Frameshift signals in genes associated with the circular code
Ahmed Ahmed, Gabriel Frey and Christian J. Michel*
Equipe de Bioinformatique Théorique, LSIIT (UMR CNRS-ULP 7005), Université Louis Pasteur de Strasbourg, Pôle API, Boulevard Sébastien Brant, 67400 Illkirch, France
Three sets of 20 trinucleotides are preferentially associated with the reading frames and their 2 shifted frames of both eukaryotic and prokaryotic genes. These 3 sets are circular codes. They allow retrieval of any frame in genes (containing these circular code words), locally anywhere in the 3 frames and in particular without start codons in the reading frame, and automatically with the reading of a few nucleotides.
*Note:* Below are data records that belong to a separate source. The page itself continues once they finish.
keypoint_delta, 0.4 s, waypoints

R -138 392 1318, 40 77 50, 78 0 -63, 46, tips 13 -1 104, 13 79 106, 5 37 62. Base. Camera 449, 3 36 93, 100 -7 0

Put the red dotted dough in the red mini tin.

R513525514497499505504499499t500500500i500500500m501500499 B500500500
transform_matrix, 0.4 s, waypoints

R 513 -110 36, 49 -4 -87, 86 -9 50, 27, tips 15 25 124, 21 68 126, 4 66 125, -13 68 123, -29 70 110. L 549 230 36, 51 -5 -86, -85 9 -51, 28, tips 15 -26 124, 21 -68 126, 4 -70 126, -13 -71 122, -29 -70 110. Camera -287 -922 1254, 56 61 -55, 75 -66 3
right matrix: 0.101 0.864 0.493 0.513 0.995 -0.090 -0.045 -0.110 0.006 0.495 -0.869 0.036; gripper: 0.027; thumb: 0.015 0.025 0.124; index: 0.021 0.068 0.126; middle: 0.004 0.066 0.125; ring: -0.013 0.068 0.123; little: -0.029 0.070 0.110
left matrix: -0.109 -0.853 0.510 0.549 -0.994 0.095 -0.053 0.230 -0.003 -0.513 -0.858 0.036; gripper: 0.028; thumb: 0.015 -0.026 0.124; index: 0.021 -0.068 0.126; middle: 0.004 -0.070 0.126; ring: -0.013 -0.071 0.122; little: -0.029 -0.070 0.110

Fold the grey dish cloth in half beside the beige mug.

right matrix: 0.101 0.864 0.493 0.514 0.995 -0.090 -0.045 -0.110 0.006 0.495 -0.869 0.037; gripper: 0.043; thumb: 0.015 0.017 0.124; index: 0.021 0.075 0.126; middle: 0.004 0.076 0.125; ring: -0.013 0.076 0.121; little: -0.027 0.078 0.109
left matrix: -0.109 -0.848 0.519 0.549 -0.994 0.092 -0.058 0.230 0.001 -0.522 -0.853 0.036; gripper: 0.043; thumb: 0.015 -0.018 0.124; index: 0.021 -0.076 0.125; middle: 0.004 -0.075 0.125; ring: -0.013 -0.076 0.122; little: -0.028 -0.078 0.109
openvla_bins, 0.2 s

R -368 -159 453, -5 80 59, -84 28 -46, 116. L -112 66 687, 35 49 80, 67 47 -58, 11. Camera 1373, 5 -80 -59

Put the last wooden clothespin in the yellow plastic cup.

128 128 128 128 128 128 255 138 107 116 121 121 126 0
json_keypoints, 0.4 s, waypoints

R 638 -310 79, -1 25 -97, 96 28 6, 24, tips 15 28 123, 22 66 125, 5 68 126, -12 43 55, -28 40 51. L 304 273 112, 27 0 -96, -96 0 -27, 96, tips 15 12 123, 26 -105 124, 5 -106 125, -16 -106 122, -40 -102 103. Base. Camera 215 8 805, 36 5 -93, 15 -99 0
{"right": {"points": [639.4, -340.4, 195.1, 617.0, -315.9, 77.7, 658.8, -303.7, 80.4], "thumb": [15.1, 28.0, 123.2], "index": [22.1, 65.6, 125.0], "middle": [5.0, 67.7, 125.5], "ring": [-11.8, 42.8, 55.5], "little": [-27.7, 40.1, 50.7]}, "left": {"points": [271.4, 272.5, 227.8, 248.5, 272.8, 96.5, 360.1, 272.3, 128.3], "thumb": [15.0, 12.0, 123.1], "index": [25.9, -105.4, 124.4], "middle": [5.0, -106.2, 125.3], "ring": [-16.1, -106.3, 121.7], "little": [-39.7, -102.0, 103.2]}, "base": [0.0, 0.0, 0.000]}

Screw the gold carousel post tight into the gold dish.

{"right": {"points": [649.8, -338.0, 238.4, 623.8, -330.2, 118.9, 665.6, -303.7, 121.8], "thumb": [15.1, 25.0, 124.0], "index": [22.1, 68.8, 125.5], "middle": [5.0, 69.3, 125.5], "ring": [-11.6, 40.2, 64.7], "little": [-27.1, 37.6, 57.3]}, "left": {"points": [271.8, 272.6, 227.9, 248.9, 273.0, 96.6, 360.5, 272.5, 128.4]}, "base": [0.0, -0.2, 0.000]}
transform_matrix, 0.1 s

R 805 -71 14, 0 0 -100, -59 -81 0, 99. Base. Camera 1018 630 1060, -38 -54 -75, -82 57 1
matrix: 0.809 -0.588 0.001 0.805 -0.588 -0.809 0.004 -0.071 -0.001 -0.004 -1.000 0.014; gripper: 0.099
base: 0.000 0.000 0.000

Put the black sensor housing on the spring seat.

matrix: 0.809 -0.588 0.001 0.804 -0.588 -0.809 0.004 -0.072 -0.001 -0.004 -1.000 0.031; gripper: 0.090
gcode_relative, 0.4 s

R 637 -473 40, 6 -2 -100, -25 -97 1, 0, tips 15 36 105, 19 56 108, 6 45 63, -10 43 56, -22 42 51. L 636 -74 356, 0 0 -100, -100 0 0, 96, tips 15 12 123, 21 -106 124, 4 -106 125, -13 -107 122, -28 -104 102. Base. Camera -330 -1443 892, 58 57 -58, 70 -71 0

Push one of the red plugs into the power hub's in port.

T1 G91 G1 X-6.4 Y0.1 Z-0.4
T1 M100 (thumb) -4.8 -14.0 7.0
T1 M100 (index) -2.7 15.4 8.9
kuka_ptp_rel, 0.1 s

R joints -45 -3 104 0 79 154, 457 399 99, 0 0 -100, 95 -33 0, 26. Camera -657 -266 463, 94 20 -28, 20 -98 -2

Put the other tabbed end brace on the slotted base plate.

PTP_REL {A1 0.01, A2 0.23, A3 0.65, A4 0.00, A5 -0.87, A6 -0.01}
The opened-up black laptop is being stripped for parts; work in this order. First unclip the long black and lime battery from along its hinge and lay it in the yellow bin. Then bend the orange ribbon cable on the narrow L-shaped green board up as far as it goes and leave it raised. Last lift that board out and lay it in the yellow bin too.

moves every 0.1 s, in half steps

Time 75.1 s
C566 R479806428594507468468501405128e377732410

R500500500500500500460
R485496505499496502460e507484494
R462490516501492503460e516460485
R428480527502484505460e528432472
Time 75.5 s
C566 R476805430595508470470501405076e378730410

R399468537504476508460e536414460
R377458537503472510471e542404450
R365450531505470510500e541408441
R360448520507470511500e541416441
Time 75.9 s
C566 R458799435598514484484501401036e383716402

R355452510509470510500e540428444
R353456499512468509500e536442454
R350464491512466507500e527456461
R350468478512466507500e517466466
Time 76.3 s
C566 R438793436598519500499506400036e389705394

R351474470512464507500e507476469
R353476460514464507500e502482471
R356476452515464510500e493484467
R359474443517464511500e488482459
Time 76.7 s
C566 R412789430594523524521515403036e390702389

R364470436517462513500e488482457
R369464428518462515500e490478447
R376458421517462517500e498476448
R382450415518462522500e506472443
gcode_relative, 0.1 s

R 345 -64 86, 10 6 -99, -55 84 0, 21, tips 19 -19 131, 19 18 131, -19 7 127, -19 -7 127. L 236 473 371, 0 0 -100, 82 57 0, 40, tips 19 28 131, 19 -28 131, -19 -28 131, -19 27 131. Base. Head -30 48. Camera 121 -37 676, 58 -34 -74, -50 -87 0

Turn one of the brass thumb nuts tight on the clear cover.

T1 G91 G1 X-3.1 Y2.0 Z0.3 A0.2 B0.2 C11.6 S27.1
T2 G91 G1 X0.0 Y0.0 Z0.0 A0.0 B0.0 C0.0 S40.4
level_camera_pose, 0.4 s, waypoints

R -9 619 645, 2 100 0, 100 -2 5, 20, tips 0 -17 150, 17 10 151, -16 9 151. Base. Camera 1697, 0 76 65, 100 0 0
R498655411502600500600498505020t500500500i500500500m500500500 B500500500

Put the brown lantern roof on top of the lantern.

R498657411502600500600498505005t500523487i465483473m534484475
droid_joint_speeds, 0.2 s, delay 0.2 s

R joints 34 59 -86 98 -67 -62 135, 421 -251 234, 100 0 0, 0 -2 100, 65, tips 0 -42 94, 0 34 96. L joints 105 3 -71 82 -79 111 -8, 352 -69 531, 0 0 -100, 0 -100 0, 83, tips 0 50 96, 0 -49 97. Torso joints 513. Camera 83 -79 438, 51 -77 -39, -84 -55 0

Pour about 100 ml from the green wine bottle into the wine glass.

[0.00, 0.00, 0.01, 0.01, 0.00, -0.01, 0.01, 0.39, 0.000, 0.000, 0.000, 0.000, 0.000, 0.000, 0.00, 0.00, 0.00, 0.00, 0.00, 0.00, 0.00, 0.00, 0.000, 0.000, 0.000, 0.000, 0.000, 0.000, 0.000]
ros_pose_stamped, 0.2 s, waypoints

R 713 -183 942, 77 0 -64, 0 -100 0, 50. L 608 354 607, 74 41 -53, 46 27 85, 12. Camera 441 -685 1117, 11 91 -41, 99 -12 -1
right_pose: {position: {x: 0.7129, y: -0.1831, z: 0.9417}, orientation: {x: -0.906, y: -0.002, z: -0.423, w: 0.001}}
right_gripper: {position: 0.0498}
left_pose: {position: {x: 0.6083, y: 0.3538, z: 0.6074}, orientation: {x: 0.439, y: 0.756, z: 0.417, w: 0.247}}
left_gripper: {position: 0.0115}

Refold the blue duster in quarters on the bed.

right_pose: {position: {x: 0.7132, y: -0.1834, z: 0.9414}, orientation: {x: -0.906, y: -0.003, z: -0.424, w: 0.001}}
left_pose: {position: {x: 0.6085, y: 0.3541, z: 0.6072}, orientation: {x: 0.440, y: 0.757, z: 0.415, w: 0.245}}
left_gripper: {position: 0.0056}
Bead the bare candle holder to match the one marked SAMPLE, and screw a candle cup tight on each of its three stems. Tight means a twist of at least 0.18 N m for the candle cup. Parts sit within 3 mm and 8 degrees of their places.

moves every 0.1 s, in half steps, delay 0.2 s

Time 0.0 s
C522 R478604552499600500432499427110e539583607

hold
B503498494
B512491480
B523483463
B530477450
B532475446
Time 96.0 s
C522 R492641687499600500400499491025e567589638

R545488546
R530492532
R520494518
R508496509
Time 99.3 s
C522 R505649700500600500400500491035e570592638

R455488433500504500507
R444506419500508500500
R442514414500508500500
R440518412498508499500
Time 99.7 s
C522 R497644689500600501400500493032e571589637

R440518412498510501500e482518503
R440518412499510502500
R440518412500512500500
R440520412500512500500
The circular code in the reading frame, noted X, which can deduce the 2 other circular codes in the shifted frames by permutation, is the information used for analysing frameshift genes, i. e. genes with a change of reading frame during translation. This work studies the circular code signal around their frameshift sites. Two scoring methods are developed, a function P based on this code X and a function Q based both on this code X and the 4 trinucleotides with identical nucleotides. They detect a significant correlation between the code X and the −1 frameshift signals in both eukaryotic and prokaryotic genes, and the +1 frameshift signals in eukaryotic genes.